@A.C
Yes, that is correct. With many threads AND the ability to switch thread in one clock cycle - you can efficiently hide latencies. Normal cpus switch threads in 100s of clock cycles, which means you can not mask latencies.
For instance, studies by Intel shows that a normal server x86 cpu, idles 50-60% of the time - under max load. Under full load - a typical x86 cpu waits for data 50-60% of the time. This means a x86 cpu running at 3GHz, is actually doing work corresponding to a 1.5GHz cpu.
That is the reason normal cpus have big caches, complex prefetch logic, etc - to try to minimize latencies. CPUs have reach high GHz, but RAM is still slow. Thus, if you have a 5GHz cpu and the RAM is 1GHz - then the CPU needs to wait for RAM all the time. But if both the cpu and RAM runs at 1GHz, then cpu need not to wait. Thus, high clocked cpus are not really meaningul. 5GHz POWER6 cpus using 1GHz RAM is really pointless. Even IBM seems to understand this now, as IBM has decreased clock speed and increased the nr of cores.
So, how successful is the Niagara approach? Well, the Niagara idles 5-10% under full load - waiting for data. That is much better than 50-60%. Thus, the Niagara at 1.6GHz competes with, and outperforms in some cases, much higher clocked cpus. In fact, Niagara holds several world records today, beating mich higher clocked x86 and POWER7 cpus.

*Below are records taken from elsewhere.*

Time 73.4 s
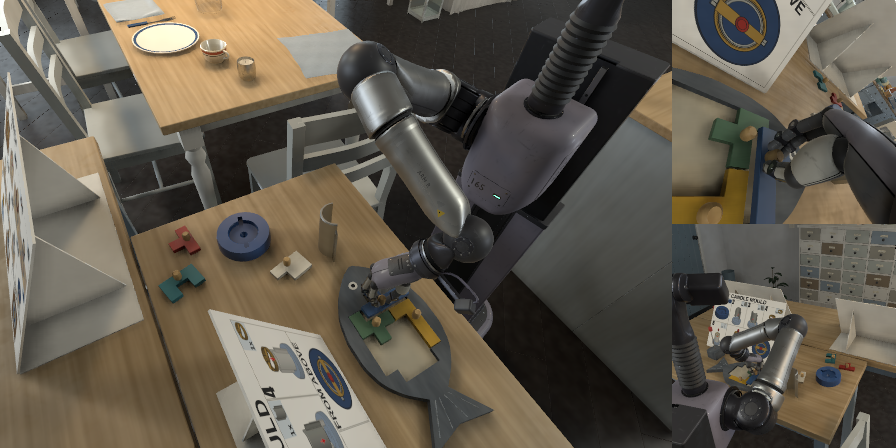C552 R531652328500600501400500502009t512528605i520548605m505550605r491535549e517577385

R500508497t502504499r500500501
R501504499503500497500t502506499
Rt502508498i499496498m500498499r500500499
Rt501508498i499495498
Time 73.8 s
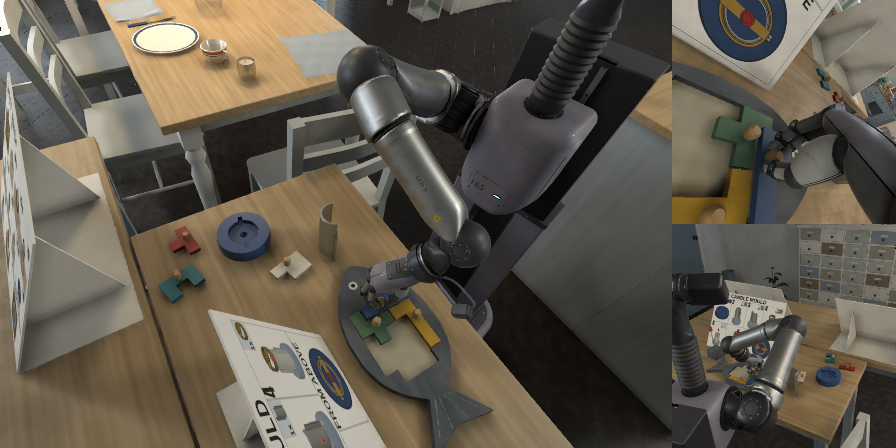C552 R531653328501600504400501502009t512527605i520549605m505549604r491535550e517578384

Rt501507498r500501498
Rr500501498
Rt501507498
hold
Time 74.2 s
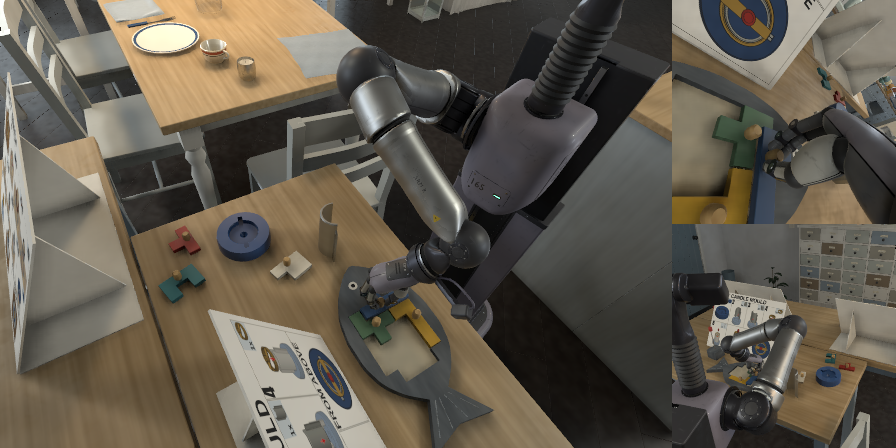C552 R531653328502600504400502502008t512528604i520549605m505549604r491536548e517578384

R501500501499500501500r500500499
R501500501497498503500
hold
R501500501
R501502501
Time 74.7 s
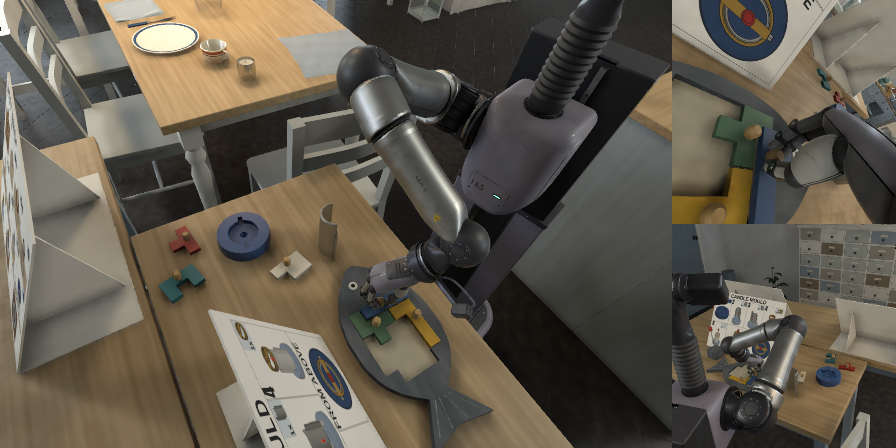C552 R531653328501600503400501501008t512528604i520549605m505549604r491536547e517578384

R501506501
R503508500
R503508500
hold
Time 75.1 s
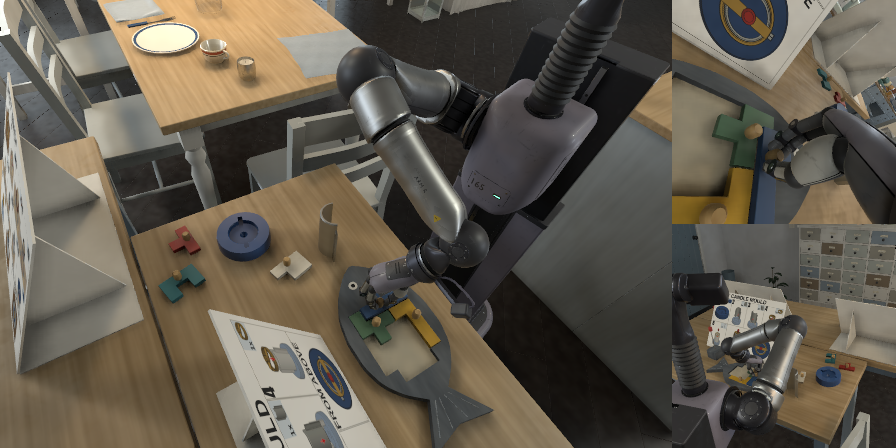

http://blogs.oracle.com/BestPerf/entry/20110812_x6270m2_specjenterprise2010
The funny thing is that Niagara has a tiny cache, because it hides latencies very well. Thus, Niagara is fastest in the world in some cases, without big caches. What does that prove? It proves that Niagara is not cache starved. If it were cache starved, it would never beat 5 GHz cpus. You need 14 (fourteen) POWER6 at 5GHz to match four (4) Niagara T2+ cpus at 1.6GHz in official SIEBEL v8 benchmarks. How is that possible if the Niagara is cache starved?
Conclusion, the ability to hide latencies can be very valuable.